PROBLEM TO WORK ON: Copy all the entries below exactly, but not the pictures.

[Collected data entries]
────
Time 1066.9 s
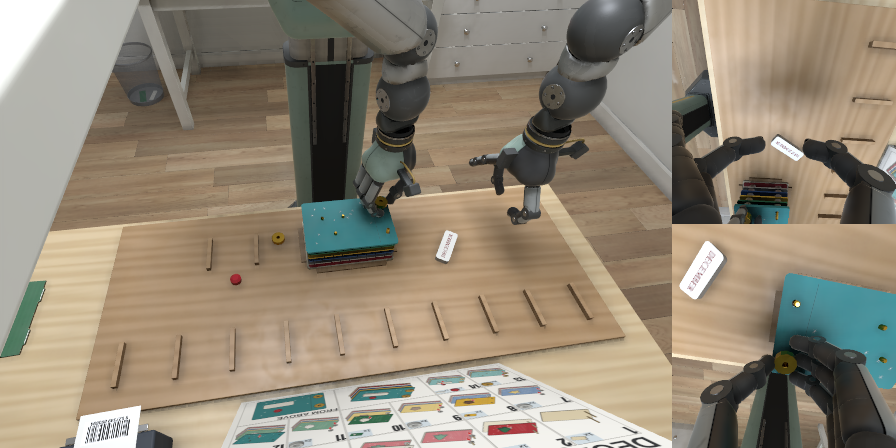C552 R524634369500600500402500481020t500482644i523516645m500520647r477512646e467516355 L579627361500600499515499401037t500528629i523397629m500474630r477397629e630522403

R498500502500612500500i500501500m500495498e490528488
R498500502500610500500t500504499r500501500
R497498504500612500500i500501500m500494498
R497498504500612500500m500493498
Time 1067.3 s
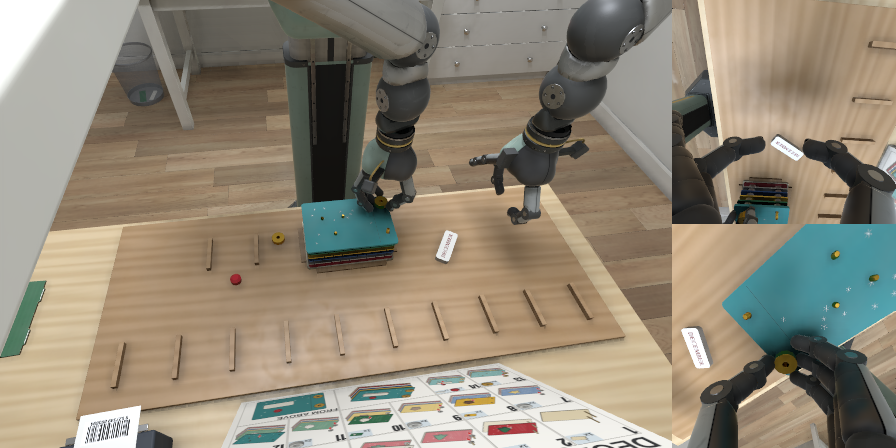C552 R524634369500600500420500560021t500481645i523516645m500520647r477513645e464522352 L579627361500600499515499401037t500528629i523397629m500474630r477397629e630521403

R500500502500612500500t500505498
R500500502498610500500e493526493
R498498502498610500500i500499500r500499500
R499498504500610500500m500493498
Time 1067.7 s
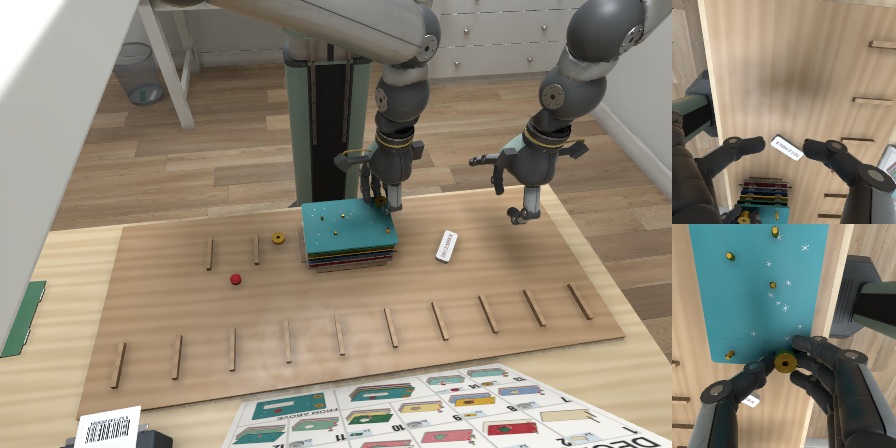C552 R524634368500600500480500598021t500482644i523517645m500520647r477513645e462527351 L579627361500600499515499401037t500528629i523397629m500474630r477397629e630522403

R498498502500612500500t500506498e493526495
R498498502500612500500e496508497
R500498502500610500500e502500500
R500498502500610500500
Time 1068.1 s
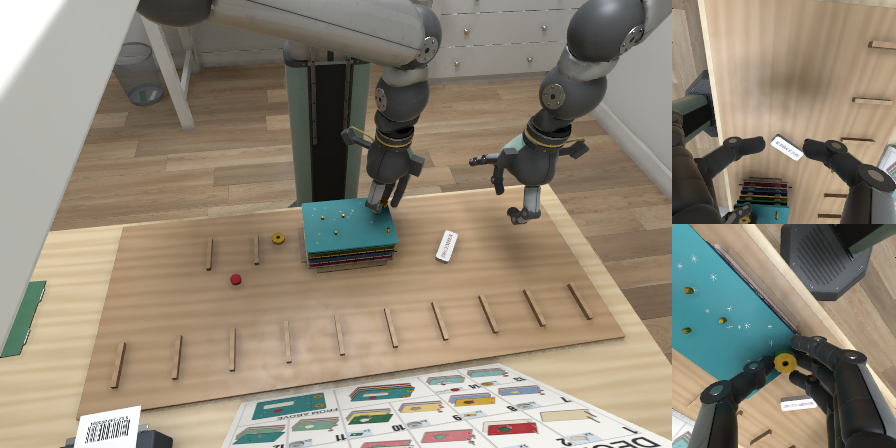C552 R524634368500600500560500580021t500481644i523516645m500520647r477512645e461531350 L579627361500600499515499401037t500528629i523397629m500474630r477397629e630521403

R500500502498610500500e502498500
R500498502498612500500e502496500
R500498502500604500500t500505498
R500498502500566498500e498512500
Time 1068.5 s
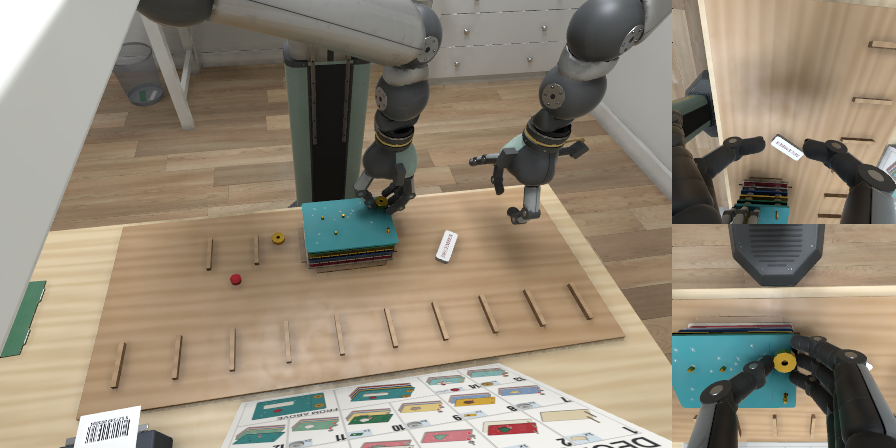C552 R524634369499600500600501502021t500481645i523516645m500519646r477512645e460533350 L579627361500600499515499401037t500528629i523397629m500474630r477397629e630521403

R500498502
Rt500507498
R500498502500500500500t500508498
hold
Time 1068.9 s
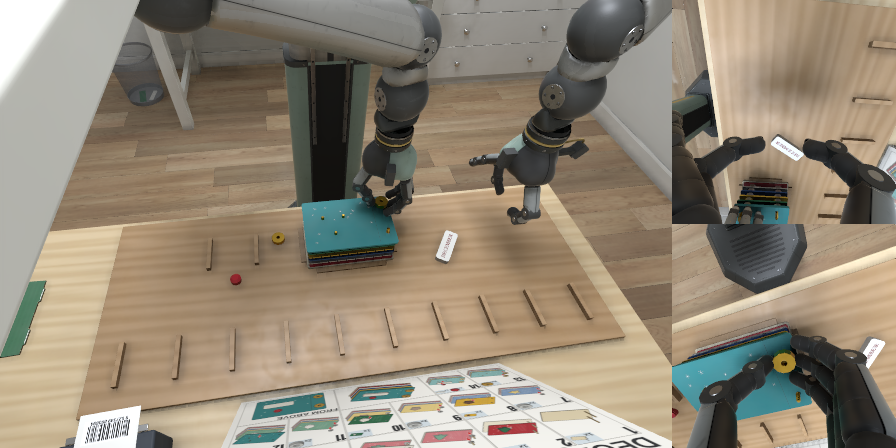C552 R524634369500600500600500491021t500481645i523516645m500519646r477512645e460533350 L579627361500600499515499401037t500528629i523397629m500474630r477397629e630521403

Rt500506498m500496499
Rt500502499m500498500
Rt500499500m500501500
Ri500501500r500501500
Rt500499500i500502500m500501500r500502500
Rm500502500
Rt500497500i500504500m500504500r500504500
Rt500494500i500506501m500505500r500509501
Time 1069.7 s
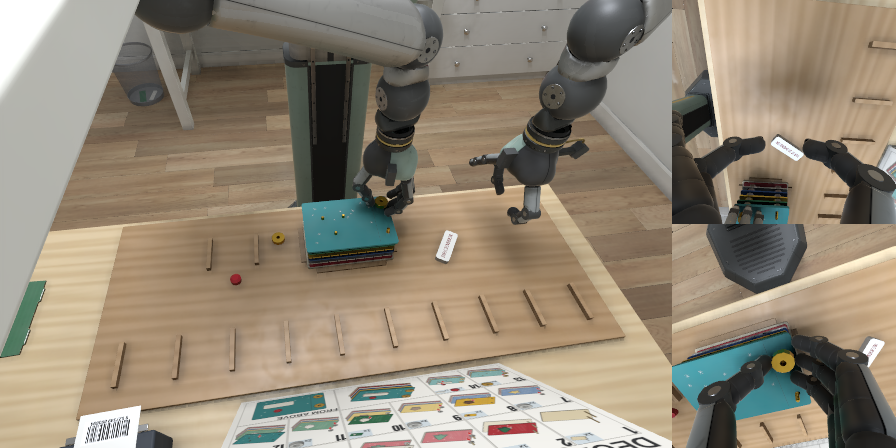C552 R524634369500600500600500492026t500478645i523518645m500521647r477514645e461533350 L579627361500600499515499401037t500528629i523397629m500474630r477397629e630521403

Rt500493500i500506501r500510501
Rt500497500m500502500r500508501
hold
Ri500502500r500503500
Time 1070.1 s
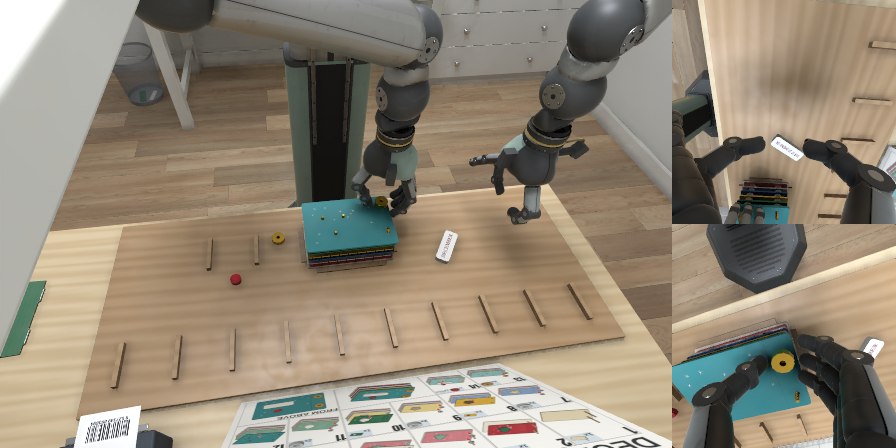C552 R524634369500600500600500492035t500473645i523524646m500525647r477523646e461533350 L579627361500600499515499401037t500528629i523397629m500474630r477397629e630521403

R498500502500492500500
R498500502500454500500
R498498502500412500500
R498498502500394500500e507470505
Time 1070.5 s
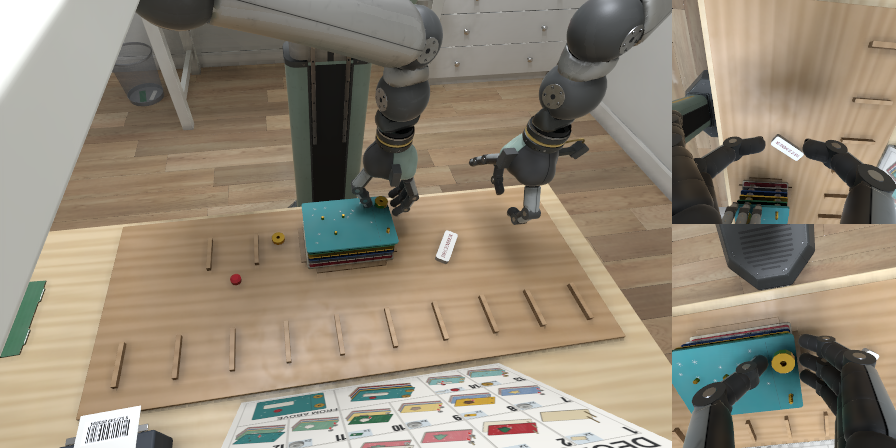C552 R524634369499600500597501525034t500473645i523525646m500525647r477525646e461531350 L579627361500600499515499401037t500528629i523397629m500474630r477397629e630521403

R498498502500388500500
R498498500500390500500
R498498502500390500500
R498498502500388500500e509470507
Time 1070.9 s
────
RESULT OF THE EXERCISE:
Time 1066.9 s
C552 R524634369500600500402500481020t500482644i523516645m500520647r477512646e467516355 L579627361500600499515499401037t500528629i523397629m500474630r477397629e630522403

R498500502500612500500i500501500m500495498e490528488
R498500502500610500500t500504499r500501500
R497498504500612500500i500501500m500494498
R497498504500612500500m500493498
Time 1067.3 s
C552 R524634369500600500420500560021t500481645i523516645m500520647r477513645e464522352 L579627361500600499515499401037t500528629i523397629m500474630r477397629e630521403

R500500502500612500500t500505498
R500500502498610500500e493526493
R498498502498610500500i500499500r500499500
R499498504500610500500m500493498
Time 1067.7 s
C552 R524634368500600500480500598021t500482644i523517645m500520647r477513645e462527351 L579627361500600499515499401037t500528629i523397629m500474630r477397629e630522403

R498498502500612500500t500506498e493526495
R498498502500612500500e496508497
R500498502500610500500e502500500
R500498502500610500500
Time 1068.1 s
C552 R524634368500600500560500580021t500481644i523516645m500520647r477512645e461531350 L579627361500600499515499401037t500528629i523397629m500474630r477397629e630521403

R500500502498610500500e502498500
R500498502498612500500e502496500
R500498502500604500500t500505498
R500498502500566498500e498512500
Time 1068.5 s
C552 R524634369499600500600501502021t500481645i523516645m500519646r477512645e460533350 L579627361500600499515499401037t500528629i523397629m500474630r477397629e630521403

R500498502
Rt500507498
R500498502500500500500t500508498
hold
Time 1068.9 s
C552 R524634369500600500600500491021t500481645i523516645m500519646r477512645e460533350 L579627361500600499515499401037t500528629i523397629m500474630r477397629e630521403

Rt500506498m500496499
Rt500502499m500498500
Rt500499500m500501500
Ri500501500r500501500
Rt500499500i500502500m500501500r500502500
Rm500502500
Rt500497500i500504500m500504500r500504500
Rt500494500i500506501m500505500r500509501
Time 1069.7 s
C552 R524634369500600500600500492026t500478645i523518645m500521647r477514645e461533350 L579627361500600499515499401037t500528629i523397629m500474630r477397629e630521403

Rt500493500i500506501r500510501
Rt500497500m500502500r500508501
hold
Ri500502500r500503500
Time 1070.1 s
C552 R524634369500600500600500492035t500473645i523524646m500525647r477523646e461533350 L579627361500600499515499401037t500528629i523397629m500474630r477397629e630521403

R498500502500492500500
R498500502500454500500
R498498502500412500500
R498498502500394500500e507470505
Time 1070.5 s
C552 R524634369499600500597501525034t500473645i523525646m500525647r477525646e461531350 L579627361500600499515499401037t500528629i523397629m500474630r477397629e630521403

R498498502500388500500
R498498500500390500500
R498498502500390500500
R498498502500388500500e509470507
Time 1070.9 s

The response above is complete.